Recommendation 10: Avoid interactions with sanctioned parties
Coalition members have enacted a series of sanctions against illicit oil traders, opaque intermediaries, companies that own vessels, and the vessels themselves. Stakeholders should continuously monitor their exposure to ensure that interactions do not occur with sanctioned parties unless a relevant national authority has granted a license or exemption. This includes checking counterparties and vessels against national sanctions lists and undertaking proactive investigations to ascertain sanctions exposure. Understanding whether unsanctioned counterparties may have recently engaged with sanctioned entities is essential. Stakeholders should, where feasible, deny attempts by sanctioned vessels or parties to enter ports, conduct ship-to-ship transfers, and buy or sell tankers, and report such attempts to relevant authorities.

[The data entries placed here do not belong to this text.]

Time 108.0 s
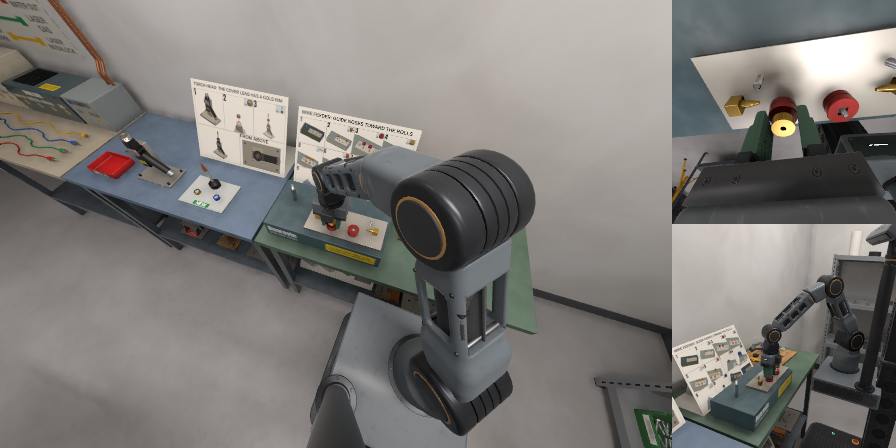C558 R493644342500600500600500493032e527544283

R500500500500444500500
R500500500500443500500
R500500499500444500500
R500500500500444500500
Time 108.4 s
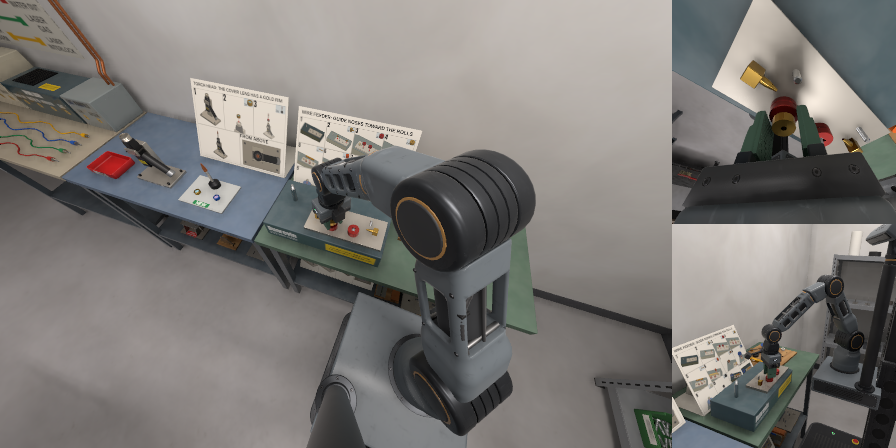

It is crucial to remain vigilant, as owners and operators of sanctioned vessels may engage in deceptive practices to obscure their status, such as renaming, reflagging, altering their IMO number, or falsifying documents, which increases sanctions risk for non-sanctioned counterparties.
Recommendation 11: Raise awareness and enhance market transparency
Industry stakeholders should develop targeted training programs for employees and associated partners focusing on the risks associated with shadow fleet activities and deceptive practices. These training sessions should cover identifying red flags, understanding the impact of deceptive practices on maritime safety, the environment, and the economy, proper reporting practices, sanctions risks, and the importance of transparency and compliance, among other topics. Furthermore, stakeholders should prioritize open communication and collaboration to combat deceptive practices, including sharing information and data with industry partners.
Call to Action on Risks of the shadow Fleet
Separately, the United States is endorsing the United Kingdom-led “Call to Action,” which was issued in July 2024. It sets out the risks generated by Russia’s shadow fleet and provides a basis to develop a coordinated response to those risks. The United States is committed to increasing the costs to Russia of using this shadow fleet to evade sanctions.